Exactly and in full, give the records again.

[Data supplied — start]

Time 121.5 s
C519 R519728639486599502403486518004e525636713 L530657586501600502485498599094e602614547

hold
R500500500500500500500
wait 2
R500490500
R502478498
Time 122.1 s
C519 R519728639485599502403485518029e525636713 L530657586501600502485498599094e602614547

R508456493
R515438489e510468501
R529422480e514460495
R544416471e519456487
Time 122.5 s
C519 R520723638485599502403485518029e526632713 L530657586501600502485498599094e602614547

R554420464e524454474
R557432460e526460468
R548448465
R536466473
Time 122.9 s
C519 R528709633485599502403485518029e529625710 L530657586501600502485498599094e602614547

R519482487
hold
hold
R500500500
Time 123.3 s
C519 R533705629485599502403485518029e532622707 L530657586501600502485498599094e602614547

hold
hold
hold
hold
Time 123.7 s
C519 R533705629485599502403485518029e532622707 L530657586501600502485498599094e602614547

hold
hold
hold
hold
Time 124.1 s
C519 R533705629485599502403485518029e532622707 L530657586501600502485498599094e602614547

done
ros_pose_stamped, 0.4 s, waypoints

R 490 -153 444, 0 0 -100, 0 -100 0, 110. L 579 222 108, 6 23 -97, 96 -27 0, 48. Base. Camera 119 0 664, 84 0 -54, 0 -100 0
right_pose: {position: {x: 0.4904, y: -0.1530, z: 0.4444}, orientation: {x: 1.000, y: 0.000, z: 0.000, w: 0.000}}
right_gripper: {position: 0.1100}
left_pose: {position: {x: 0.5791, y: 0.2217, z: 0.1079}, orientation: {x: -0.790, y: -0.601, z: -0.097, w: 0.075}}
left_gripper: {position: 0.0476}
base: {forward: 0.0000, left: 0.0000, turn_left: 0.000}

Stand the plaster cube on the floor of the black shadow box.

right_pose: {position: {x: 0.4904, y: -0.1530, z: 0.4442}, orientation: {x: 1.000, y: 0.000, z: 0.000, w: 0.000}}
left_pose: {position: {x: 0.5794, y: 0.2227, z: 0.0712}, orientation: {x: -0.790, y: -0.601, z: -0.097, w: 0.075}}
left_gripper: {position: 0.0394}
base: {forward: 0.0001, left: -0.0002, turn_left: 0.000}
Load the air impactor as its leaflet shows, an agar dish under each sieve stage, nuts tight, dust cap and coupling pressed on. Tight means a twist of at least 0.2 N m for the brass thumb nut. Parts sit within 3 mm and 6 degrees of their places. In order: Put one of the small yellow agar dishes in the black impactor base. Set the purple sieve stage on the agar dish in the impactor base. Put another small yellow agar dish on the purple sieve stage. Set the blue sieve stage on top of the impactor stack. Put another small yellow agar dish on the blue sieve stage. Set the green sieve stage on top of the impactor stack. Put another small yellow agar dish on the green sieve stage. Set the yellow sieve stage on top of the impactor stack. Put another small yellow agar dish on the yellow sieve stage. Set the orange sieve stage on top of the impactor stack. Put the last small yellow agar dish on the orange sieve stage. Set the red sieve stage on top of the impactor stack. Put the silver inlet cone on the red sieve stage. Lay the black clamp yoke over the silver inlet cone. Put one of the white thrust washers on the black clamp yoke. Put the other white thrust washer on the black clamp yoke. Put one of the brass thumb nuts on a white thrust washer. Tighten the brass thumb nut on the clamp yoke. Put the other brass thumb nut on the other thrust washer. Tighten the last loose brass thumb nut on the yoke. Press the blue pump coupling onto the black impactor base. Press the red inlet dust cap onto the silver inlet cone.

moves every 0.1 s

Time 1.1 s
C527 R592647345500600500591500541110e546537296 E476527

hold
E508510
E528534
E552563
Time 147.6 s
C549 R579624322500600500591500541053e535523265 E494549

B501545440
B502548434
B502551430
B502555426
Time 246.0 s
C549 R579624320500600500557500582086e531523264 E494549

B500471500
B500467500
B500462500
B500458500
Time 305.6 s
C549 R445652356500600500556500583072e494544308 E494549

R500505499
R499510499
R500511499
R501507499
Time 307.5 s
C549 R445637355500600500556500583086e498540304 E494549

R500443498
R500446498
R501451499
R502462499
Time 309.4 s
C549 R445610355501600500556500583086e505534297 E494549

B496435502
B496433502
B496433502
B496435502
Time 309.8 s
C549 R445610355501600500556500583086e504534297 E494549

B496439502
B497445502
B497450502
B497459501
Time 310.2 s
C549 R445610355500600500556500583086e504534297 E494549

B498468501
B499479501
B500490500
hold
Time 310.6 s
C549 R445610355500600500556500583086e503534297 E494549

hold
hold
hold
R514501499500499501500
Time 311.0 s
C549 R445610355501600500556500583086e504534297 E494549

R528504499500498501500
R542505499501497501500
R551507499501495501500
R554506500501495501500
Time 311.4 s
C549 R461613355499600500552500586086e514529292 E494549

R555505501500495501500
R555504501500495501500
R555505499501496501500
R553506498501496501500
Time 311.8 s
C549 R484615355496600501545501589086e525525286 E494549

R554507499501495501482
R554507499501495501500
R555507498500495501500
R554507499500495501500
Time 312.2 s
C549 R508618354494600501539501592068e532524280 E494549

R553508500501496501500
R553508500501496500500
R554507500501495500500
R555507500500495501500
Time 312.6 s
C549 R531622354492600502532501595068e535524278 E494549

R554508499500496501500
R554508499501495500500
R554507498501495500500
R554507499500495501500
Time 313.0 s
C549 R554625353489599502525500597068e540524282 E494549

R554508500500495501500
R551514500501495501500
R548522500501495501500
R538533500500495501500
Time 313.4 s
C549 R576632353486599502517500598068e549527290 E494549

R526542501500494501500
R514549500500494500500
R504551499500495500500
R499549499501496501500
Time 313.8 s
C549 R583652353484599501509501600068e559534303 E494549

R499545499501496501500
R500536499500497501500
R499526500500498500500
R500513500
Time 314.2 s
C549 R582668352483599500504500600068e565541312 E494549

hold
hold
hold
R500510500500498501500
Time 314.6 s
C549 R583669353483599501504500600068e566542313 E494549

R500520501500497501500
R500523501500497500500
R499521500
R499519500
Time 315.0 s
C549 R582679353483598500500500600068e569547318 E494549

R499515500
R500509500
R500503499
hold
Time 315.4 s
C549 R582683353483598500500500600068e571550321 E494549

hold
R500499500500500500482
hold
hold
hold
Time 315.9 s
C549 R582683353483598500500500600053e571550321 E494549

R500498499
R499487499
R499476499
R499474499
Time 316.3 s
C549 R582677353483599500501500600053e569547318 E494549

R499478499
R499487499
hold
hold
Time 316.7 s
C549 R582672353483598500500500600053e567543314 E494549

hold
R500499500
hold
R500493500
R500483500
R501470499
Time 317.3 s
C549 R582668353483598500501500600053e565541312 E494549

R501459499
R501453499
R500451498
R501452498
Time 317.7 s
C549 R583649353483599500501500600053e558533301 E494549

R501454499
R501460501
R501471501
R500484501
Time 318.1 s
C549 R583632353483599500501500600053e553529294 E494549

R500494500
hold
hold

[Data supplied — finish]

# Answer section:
Time 121.5 s
C519 R519728639486599502403486518004e525636713 L530657586501600502485498599094e602614547

hold
R500500500500500500500
wait 2
R500490500
R502478498
Time 122.1 s
C519 R519728639485599502403485518029e525636713 L530657586501600502485498599094e602614547

R508456493
R515438489e510468501
R529422480e514460495
R544416471e519456487
Time 122.5 s
C519 R520723638485599502403485518029e526632713 L530657586501600502485498599094e602614547

R554420464e524454474
R557432460e526460468
R548448465
R536466473
Time 122.9 s
C519 R528709633485599502403485518029e529625710 L530657586501600502485498599094e602614547

R519482487
hold
hold
R500500500
Time 123.3 s
C519 R533705629485599502403485518029e532622707 L530657586501600502485498599094e602614547

hold
hold
hold
hold
Time 123.7 s
C519 R533705629485599502403485518029e532622707 L530657586501600502485498599094e602614547

hold
hold
hold
hold
Time 124.1 s
C519 R533705629485599502403485518029e532622707 L530657586501600502485498599094e602614547

done
ros_pose_stamped, 0.4 s, waypoints

R 490 -153 444, 0 0 -100, 0 -100 0, 110. L 579 222 108, 6 23 -97, 96 -27 0, 48. Base. Camera 119 0 664, 84 0 -54, 0 -100 0
right_pose: {position: {x: 0.4904, y: -0.1530, z: 0.4444}, orientation: {x: 1.000, y: 0.000, z: 0.000, w: 0.000}}
right_gripper: {position: 0.1100}
left_pose: {position: {x: 0.5791, y: 0.2217, z: 0.1079}, orientation: {x: -0.790, y: -0.601, z: -0.097, w: 0.075}}
left_gripper: {position: 0.0476}
base: {forward: 0.0000, left: 0.0000, turn_left: 0.000}

Stand the plaster cube on the floor of the black shadow box.

right_pose: {position: {x: 0.4904, y: -0.1530, z: 0.4442}, orientation: {x: 1.000, y: 0.000, z: 0.000, w: 0.000}}
left_pose: {position: {x: 0.5794, y: 0.2227, z: 0.0712}, orientation: {x: -0.790, y: -0.601, z: -0.097, w: 0.075}}
left_gripper: {position: 0.0394}
base: {forward: 0.0001, left: -0.0002, turn_left: 0.000}
Load the air impactor as its leaflet shows, an agar dish under each sieve stage, nuts tight, dust cap and coupling pressed on. Tight means a twist of at least 0.2 N m for the brass thumb nut. Parts sit within 3 mm and 6 degrees of their places. In order: Put one of the small yellow agar dishes in the black impactor base. Set the purple sieve stage on the agar dish in the impactor base. Put another small yellow agar dish on the purple sieve stage. Set the blue sieve stage on top of the impactor stack. Put another small yellow agar dish on the blue sieve stage. Set the green sieve stage on top of the impactor stack. Put another small yellow agar dish on the green sieve stage. Set the yellow sieve stage on top of the impactor stack. Put another small yellow agar dish on the yellow sieve stage. Set the orange sieve stage on top of the impactor stack. Put the last small yellow agar dish on the orange sieve stage. Set the red sieve stage on top of the impactor stack. Put the silver inlet cone on the red sieve stage. Lay the black clamp yoke over the silver inlet cone. Put one of the white thrust washers on the black clamp yoke. Put the other white thrust washer on the black clamp yoke. Put one of the brass thumb nuts on a white thrust washer. Tighten the brass thumb nut on the clamp yoke. Put the other brass thumb nut on the other thrust washer. Tighten the last loose brass thumb nut on the yoke. Press the blue pump coupling onto the black impactor base. Press the red inlet dust cap onto the silver inlet cone.

moves every 0.1 s

Time 1.1 s
C527 R592647345500600500591500541110e546537296 E476527

hold
E508510
E528534
E552563
Time 147.6 s
C549 R579624322500600500591500541053e535523265 E494549

B501545440
B502548434
B502551430
B502555426
Time 246.0 s
C549 R579624320500600500557500582086e531523264 E494549

B500471500
B500467500
B500462500
B500458500
Time 305.6 s
C549 R445652356500600500556500583072e494544308 E494549

R500505499
R499510499
R500511499
R501507499
Time 307.5 s
C549 R445637355500600500556500583086e498540304 E494549

R500443498
R500446498
R501451499
R502462499
Time 309.4 s
C549 R445610355501600500556500583086e505534297 E494549

B496435502
B496433502
B496433502
B496435502
Time 309.8 s
C549 R445610355501600500556500583086e504534297 E494549

B496439502
B497445502
B497450502
B497459501
Time 310.2 s
C549 R445610355500600500556500583086e504534297 E494549

B498468501
B499479501
B500490500
hold
Time 310.6 s
C549 R445610355500600500556500583086e503534297 E494549

hold
hold
hold
R514501499500499501500
Time 311.0 s
C549 R445610355501600500556500583086e504534297 E494549

R528504499500498501500
R542505499501497501500
R551507499501495501500
R554506500501495501500
Time 311.4 s
C549 R461613355499600500552500586086e514529292 E494549

R555505501500495501500
R555504501500495501500
R555505499501496501500
R553506498501496501500
Time 311.8 s
C549 R484615355496600501545501589086e525525286 E494549

R554507499501495501482
R554507499501495501500
R555507498500495501500
R554507499500495501500
Time 312.2 s
C549 R508618354494600501539501592068e532524280 E494549

R553508500501496501500
R553508500501496500500
R554507500501495500500
R555507500500495501500
Time 312.6 s
C549 R531622354492600502532501595068e535524278 E494549

R554508499500496501500
R554508499501495500500
R554507498501495500500
R554507499500495501500
Time 313.0 s
C549 R554625353489599502525500597068e540524282 E494549

R554508500500495501500
R551514500501495501500
R548522500501495501500
R538533500500495501500
Time 313.4 s
C549 R576632353486599502517500598068e549527290 E494549

R526542501500494501500
R514549500500494500500
R504551499500495500500
R499549499501496501500
Time 313.8 s
C549 R583652353484599501509501600068e559534303 E494549

R499545499501496501500
R500536499500497501500
R499526500500498500500
R500513500
Time 314.2 s
C549 R582668352483599500504500600068e565541312 E494549

hold
hold
hold
R500510500500498501500
Time 314.6 s
C549 R583669353483599501504500600068e566542313 E494549

R500520501500497501500
R500523501500497500500
R499521500
R499519500
Time 315.0 s
C549 R582679353483598500500500600068e569547318 E494549

R499515500
R500509500
R500503499
hold
Time 315.4 s
C549 R582683353483598500500500600068e571550321 E494549

hold
R500499500500500500482
hold
hold
hold
Time 315.9 s
C549 R582683353483598500500500600053e571550321 E494549

R500498499
R499487499
R499476499
R499474499
Time 316.3 s
C549 R582677353483599500501500600053e569547318 E494549

R499478499
R499487499
hold
hold
Time 316.7 s
C549 R582672353483598500500500600053e567543314 E494549

hold
R500499500
hold
R500493500
R500483500
R501470499
Time 317.3 s
C549 R582668353483598500501500600053e565541312 E494549

R501459499
R501453499
R500451498
R501452498
Time 317.7 s
C549 R583649353483599500501500600053e558533301 E494549

R501454499
R501460501
R501471501
R500484501
Time 318.1 s
C549 R583632353483599500501500600053e553529294 E494549

R500494500
hold
hold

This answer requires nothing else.